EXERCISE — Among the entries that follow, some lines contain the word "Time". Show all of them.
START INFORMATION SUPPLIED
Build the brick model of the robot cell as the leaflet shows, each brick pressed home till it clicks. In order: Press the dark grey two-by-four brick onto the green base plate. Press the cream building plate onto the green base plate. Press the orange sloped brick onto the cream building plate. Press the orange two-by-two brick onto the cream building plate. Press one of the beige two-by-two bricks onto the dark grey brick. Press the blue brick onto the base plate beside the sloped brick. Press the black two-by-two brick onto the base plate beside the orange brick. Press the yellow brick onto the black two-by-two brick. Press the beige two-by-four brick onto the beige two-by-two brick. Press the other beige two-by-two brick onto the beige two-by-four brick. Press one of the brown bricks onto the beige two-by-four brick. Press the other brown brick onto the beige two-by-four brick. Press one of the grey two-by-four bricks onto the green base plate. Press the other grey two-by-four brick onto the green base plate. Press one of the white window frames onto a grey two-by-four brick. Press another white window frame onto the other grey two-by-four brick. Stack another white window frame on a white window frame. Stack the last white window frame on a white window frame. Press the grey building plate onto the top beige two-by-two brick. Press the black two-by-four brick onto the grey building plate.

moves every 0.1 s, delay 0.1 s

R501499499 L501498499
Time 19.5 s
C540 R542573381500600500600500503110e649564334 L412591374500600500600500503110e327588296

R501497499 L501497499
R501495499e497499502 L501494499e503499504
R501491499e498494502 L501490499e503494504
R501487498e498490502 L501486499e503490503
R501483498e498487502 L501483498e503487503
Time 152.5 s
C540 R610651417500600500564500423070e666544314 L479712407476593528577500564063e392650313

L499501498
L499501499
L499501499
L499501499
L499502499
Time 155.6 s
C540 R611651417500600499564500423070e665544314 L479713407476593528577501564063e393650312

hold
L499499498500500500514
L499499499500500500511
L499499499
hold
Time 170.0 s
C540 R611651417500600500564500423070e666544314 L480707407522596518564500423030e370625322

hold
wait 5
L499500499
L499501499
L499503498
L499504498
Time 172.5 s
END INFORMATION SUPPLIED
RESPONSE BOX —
Time 19.5 s
Time 152.5 s
Time 155.6 s
Time 170.0 s
Time 172.5 s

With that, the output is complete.